Sommes-nous capables d’adapter nos comportements sans sacrifier une part de confort ?
Tout dépend de ce que l’on entend par confort. L’adaptation nécessite de perdre quelque chose pour en gagner une autre. L’exemple de la consommation de viande est emblématique. Manger moins de viande peut avoir un impact très important, sur les émissions de CO2 ou la consommation d’eau. On vit également très bien sans manger de viande, mais cela demande une acceptation personnelle. On perd une forme de confort que l’on peut rattraper, en créant d’autres recettes, d’autres manières de manger, ou simplement en réalisant que l’on se sent mieux.
Vous avez mentionné l’importance du collectif. Comment valoriser cette dimension dans le cadre de l’adaptation aux changements environnementaux ?

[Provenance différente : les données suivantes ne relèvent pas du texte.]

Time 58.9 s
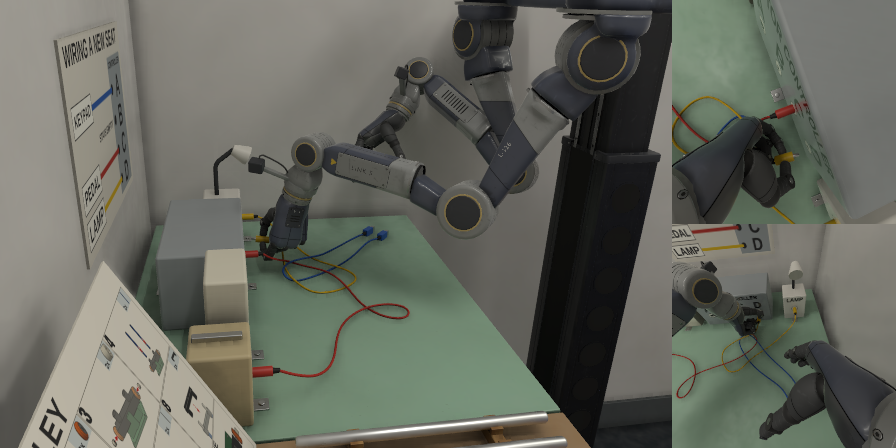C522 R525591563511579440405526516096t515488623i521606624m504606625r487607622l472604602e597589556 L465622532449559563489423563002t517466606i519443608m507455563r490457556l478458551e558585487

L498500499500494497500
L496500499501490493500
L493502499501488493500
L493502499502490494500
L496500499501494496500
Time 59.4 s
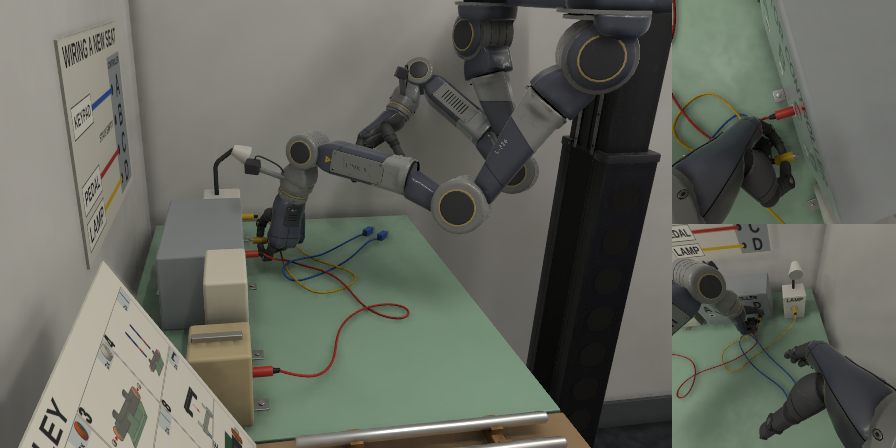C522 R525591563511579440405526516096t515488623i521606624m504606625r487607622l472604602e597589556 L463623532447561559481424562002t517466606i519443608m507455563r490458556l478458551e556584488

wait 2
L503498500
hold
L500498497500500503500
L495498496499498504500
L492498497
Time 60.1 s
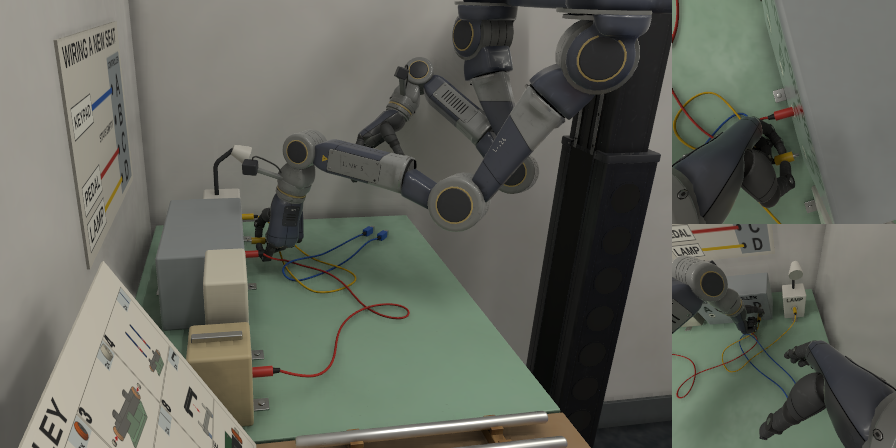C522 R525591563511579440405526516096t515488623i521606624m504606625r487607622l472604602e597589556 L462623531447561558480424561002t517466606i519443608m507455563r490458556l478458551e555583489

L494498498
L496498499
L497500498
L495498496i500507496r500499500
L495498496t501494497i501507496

C’est une question très compliquée, à laquelle personne n’a de solution définitive. Ce qui est certain en revanche, c’est que nos comportements sociaux et coopératifs viennent de la petite enfance. Le système éducatif et les premières années de vie en collectivité sont fondamentaux. La coopération naît de “faire ensemble” et de se voir. Or, dans la plupart des écoles, il y a assez peu de projets collectifs. Nous restons en rang les uns derrière les autres, nous ne voyons que le dos de nos camarades. Le changement pourrait passer par des transformations aussi simples que le réaménagement des classes, en rond par exemple, pour que les gens se voient.
Connaissez-vous des territoires qui ont réussi à changer leurs modes de vie face au changement climatique ?

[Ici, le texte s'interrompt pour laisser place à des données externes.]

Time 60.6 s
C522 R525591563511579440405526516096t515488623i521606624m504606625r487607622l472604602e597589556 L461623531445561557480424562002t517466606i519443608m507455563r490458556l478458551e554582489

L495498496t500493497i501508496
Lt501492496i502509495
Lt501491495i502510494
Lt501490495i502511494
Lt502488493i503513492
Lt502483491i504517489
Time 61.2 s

Je pense à un pays qui a fait un travail extraordinaire : le Rwanda. Après le génocide de 1994, l’environnement est devenu une valeur nationale. C’est par exemple le premier pays au monde à avoir interdit le plastique à usage unique en 1999. Tout un travail de régénération des territoires à été mené avec les communautés locales. L’exemple de la forêt de Nyungwe, qui est la dernière forêt tropicale de haute altitude, est emblématique. Pour la protéger, sans s’opposer de front aux braconniers locaux, les autorités ont proposé à certains d’entre eux de devenir gardes-chasses. Une “forêt tampon” a également été mise en place autour de la forêt de Nyungwe, dans laquelle les communautés locales peuvent aller couper du bois ou chasser. Il s’agit d’une intelligence collective à l’œuvre : on ne peut pas interdire l’accès à la nature, mais on peut trouver des alternatives.
Sur le sujet de la ville, cher à Leonard, avez-vous des exemples qui réussissent leur adaptation au changement climatique ?
La ville est un sujet compliqué. Certaines – comme Singapour – réalisent des efforts impressionnants. Mais il faut peut-être aller chercher dans le passé pour trouver les meilleurs exemples. Je pense par exemple à la ville de Yazd, en Iran, qui est soumise régulièrement à des températures de plus de 50 degrés. Toute la ville a été construite pour capter le vent grâce aux badgirs, qui sont des systèmes passifs de captation du vent. Il s’agit de grandes tours dans lesquelles le vent s’engouffre avant d’entrer en contact avec une fontaine ou une rivière, qui distribue ensuite la fraîcheur dans les maisons. Couplé à des rues assez étroites, en terre meuble et légèrement couvertes, ce système permet à la ville de réguler efficacement la chaleur. Le sujet des solutions passives est toujours d’actualité aujourd’hui. Les toits en zinc de Paris par exemple sont totalement inadaptés à la chaleur, et appellent des solutions plus ou moins radicales, comme la suppression du zinc ou la peinture des toits en blanc. Aujourd’hui, c’est impossible car l’architecture est classée. Mais nous allons devoir accepter de grandes modifications dans nos villes, même si nous les trouvons très jolies comme elles sont. C’est tout un schéma mental qu’il va falloir changer.